Friday, December 31, 2004

Vernon Can Read by Vernon Jordan

Interesting memoir of Vernon Jordan, who played major roles in the civil rights movement and was an advisor to several presidents.

Wednesday, December 29, 2004

Spectator Bird by Wallace Stegner

Through reading his journal from the trip, an elderly couple remember a trip they took 20 years previously. Switching back and forth from the trip to the present, the book is about life, getting old, marriage, commitment, choices. It’s by Stegner – so (as always) it’s beautifully written.

Tuesday, December 28, 2004

46 Pages by Scott Liell

About the remarkable impact that Thomas Paine’s Common Sense pamphlet (which was only 46 pages long) had on changing the mood of the colonies in early 1776 - leading up to the Declaration of Independence in July.

Monday, December 27, 2004

Recapitulation by Wallace Stegner

A successful diplomat returns to his home town to organize his aunt’s funeral and reflects on the people who impacted him while he was growing up, and influenced who he has become.

Sunday, December 26, 2004

Absolutely American by David Lipsky

Lipsky was given unprecedented access to follow a class through West Point. Interesting book about kids who chose a very different college experience.

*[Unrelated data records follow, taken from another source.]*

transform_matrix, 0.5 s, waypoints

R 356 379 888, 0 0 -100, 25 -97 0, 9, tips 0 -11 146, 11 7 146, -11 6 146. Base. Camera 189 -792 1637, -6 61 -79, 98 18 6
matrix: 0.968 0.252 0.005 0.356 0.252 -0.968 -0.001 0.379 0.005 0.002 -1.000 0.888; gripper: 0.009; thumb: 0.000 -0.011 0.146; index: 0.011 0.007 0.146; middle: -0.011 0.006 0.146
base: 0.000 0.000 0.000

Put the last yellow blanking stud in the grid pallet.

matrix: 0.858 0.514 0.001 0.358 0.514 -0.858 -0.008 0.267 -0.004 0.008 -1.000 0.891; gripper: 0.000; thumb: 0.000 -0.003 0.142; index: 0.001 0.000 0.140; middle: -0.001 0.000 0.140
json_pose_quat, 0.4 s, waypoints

The class he followed graduated in 2002, so Sept 11 had different implications for them than for that class at most other colleges.

Saturday, December 25, 2004

Eats, Shoots & Leaves by Lynne Truss

If you notice when people use “it’s” instead of “its”, you’ll enjoy this book. A witty, gentle rant on the use and misuse of punctuation. Who’da thunk a book about punctuation would ever be a best-seller!?

Friday, December 24, 2004

A Debt to Pleasure by John Lanchester

At a loss for how to describe this book, I turned to Amazon’s editorial reviews, and they said it better than I could: “A gorgeous, dark, and sensuous book that is part cookbook, part novel, part eccentric philosophical treatise … Join Tarquin Winot as he embarks on a journey of the senses, regaling us with his wickedly funny, poisonously opinionated meditations on everything from the erotics of dislike to the psychology of a menu, from the perverse history of the peach to the brutalization of the palate, from cheese as "the corpse of milk" to the binding action of blood.” Keep a dictionary handy; Lanchester’s vocabulary is fantastic.
Also read Fragrant Harbor, but it was extremely disappointing; I struggled to even finish it.

Wednesday, December 22, 2004

Moneyball by Michael Lewis

I’m not interested in baseball and I don’t read books about baseball. But this book was fantastic – about a baseball GM who uses takes a different perspective on player statistics and builds powerhouse teams on extremely small budgets. Way more interesting than either of Lewis’ previous books: Liar’s Poker (which was amusing for 5 mins) and The New, New Thing (about Jim Clark & Silicon Valley.)

Monday, December 20, 2004

Finding Flow by Mihaly Csikszentmihalyi

Interesting book about being more engaged in everyday life, rather than passively floating along. (“Finding flow” is like being in “the zone”.)

Sunday, December 19, 2004

Huckleberry Finn & Tom Sawyer by Twain

Re-read these classics recently, and was reminded of Twain’s genius.

Saturday, December 18, 2004

The Devil in the White City by Erik Larson

True story of the the architect who designed and oversaw construction for the World’s Fair in Chicago in 1893 and a serial killer who was murdering women in that neighborhood at the same time. The serial murderer part is bizarre, but the story of the fair is interesting. Reads like fiction.

Wednesday, December 15, 2004

A Meeting by the River by Christopher Isherwood

Two very different brothers – one a successful publisher with wife and kids in London and a gay lover in LA, the other preparing to take his vows as a Hindu monk - spend some time together after years of distance. The book flips back and forth from the perspective of one brother to that of the other. I enjoyed it and like the way Isherwood writes.

Monday, December 13, 2004

The Book on the Bookshelf by Henry Petroski

About the evolution of books and bookshelves, with emphasis on bookshelves. Slow in places where he delves into gory detail on how the certain shelves were constructed, etc., (the author’s an engineer) but I’d never thought about how books and bookshelves have changed over time.

Saturday, December 11, 2004

Rule of Four by Ian Caldwell and Dustin Thomason

Of the same genre as The Da Vinci code, this story revolves around a 15th century coded document. Better written than Da Vinci code.

Thursday, December 09, 2004

John Dunning novels

The main character is a cop who becomes rare book dealer. The stories are mysteries related to rare books. Fun reading – and the book collecting aspect intrigued me.